= If the Smoke Don't Get You, the Meatloaf Will =

If The Smoke Don't Get You, The Meatloaf Will is an art exhibit produced by Muistardeaux Collective (Thomas Borden, Eric Gibbons, Khyssup Muistardeaux), between June 29-July 5, 2008 at the Diego Rivera Gallery in San Francisco, California. This was Muistardeaux Collective's debut exhibit. It featured an arrow, a ninety-pound meatloaf, a plexiglass smoking chamber, a 32’x8’ wood paneling painting, a video of Muistardeaux Collective chasing cows and smoking parliament cigarettes in a makeshift teepee, a 1972 Chevrolet C20 van (the “MSU - Mobile Smoking Unit”), a two-way surveillance camera system, and an extensive air ductwork and forced air motor system. The ductwork and forced air system connected the MSU, which was parked outside the gallery, to a plexiglass vitrine containing the meatloaf, and to the smoking chamber. Both the vitrine and the chamber were connected via ductwork to two vents at the entry to the gallery. Muistardeaux Collective members Thomas Borden and Eric Gibbons lived in the MSU for the week that the exhibit was installed at the gallery.
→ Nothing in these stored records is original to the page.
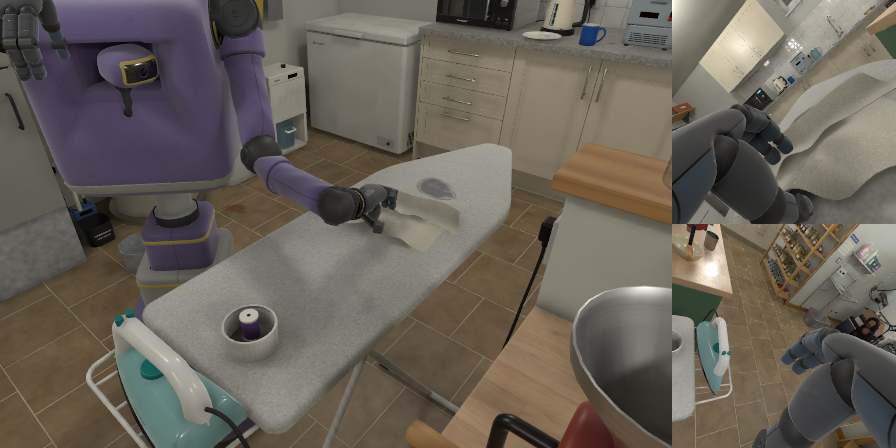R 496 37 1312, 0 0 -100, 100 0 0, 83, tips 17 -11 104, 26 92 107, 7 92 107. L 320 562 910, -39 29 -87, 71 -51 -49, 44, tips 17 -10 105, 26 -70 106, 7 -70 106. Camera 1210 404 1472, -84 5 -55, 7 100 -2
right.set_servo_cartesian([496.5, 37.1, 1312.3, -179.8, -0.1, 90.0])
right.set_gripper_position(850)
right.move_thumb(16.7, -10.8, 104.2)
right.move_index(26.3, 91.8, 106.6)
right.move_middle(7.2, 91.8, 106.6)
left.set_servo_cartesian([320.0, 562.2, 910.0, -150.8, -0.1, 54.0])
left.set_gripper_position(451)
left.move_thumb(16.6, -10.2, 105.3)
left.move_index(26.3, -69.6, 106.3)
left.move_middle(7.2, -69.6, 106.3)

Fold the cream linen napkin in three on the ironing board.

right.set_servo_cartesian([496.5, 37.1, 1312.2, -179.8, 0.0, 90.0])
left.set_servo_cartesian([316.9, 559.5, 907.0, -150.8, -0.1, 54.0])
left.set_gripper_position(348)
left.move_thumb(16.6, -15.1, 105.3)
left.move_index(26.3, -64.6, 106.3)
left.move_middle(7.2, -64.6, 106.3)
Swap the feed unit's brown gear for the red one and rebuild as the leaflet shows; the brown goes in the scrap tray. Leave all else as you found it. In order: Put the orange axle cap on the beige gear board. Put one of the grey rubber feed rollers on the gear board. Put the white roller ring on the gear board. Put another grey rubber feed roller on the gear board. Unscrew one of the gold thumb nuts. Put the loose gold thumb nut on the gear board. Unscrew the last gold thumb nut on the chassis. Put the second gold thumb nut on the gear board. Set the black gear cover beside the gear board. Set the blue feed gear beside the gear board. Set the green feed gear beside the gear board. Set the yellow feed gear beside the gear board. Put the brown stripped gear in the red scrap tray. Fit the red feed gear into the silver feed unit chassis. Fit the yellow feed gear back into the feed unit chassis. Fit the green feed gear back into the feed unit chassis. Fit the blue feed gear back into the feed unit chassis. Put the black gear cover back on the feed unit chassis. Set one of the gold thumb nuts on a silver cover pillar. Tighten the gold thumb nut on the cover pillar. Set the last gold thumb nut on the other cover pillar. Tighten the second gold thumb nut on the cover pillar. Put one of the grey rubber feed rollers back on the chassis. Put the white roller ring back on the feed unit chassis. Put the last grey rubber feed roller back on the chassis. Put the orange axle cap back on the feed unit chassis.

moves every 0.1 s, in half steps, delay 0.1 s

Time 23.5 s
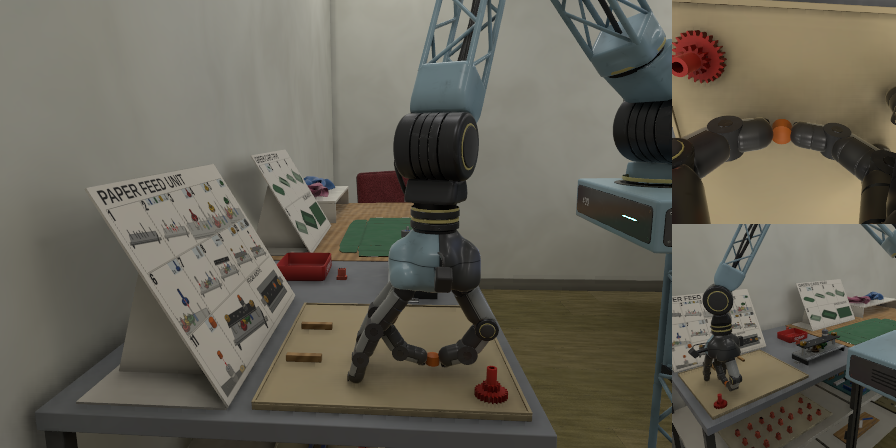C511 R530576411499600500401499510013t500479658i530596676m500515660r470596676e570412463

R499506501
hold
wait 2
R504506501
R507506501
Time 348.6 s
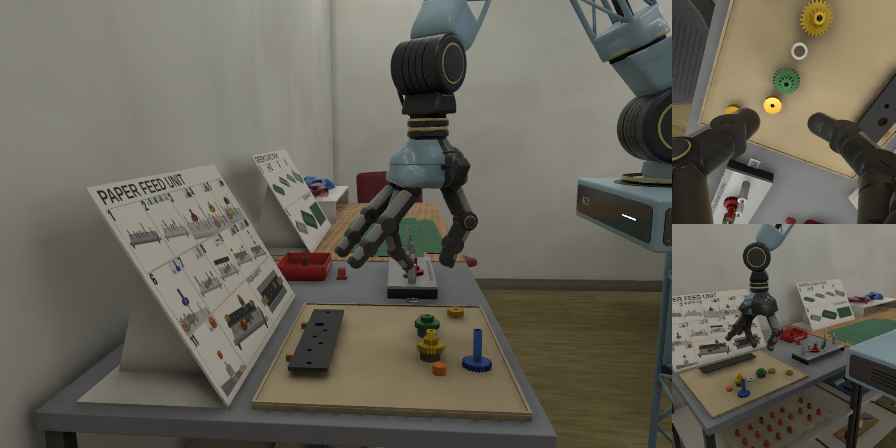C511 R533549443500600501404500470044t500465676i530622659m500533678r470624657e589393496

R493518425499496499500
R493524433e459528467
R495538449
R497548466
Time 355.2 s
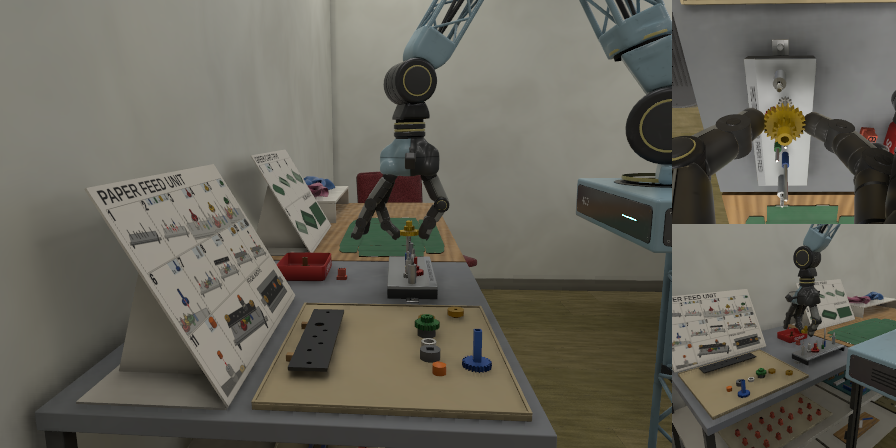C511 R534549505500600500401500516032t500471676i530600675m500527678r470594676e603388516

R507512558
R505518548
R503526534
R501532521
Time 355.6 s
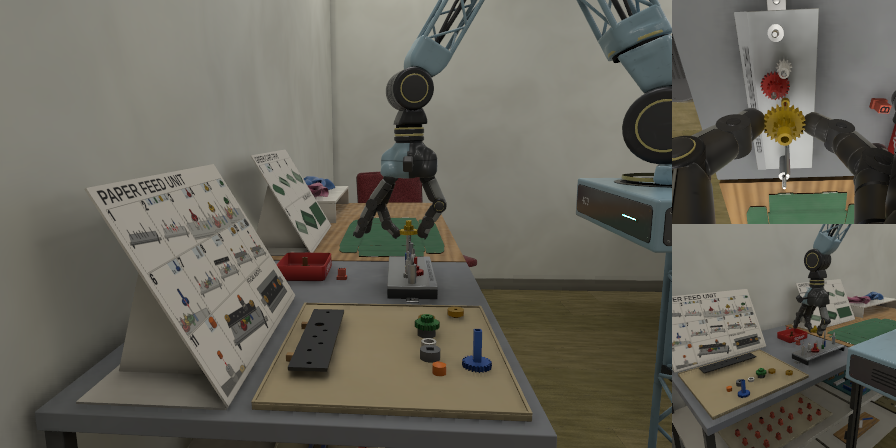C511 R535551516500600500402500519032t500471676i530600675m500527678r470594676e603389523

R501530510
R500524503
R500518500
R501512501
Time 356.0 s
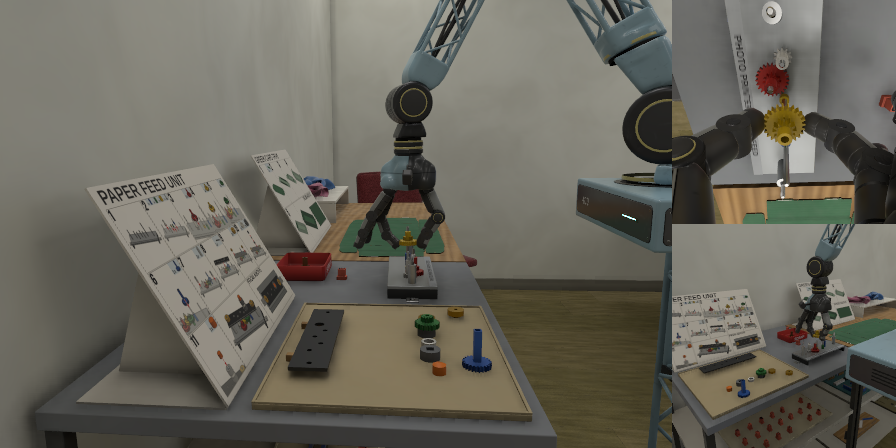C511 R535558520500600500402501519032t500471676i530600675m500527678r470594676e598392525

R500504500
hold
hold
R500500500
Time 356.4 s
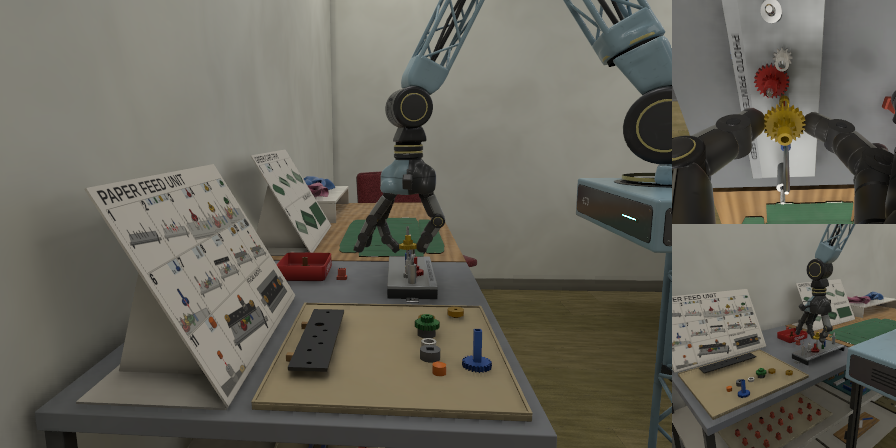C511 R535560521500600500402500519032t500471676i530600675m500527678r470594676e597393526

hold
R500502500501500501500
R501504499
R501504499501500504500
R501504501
The opening for the exhibit was on Tuesday July 1, 2008. The refreshments served were WPLJ (white port and lemon juice) and Beardash Punch (fresh water and snicker bars). The artists talk was delivered by three actors playing the Muistardeaux Collective members. Christy Crowley played Collective leader Khyssup Muistardeaux, Jeffrey Weissman played Eric Gibbons, and Fred Sharkey played Thomas Borden. Borden and Gibbons were sitting in the MSU during the opening smoking Parliament cigarettes. Weissmann and Sharkey also appeared in the Muistardeaux Collective sculpture exhibit Sculpture The Movie.

Matthew C. Walcutt lived in the MSU as a visiting artist on July 4, 2008.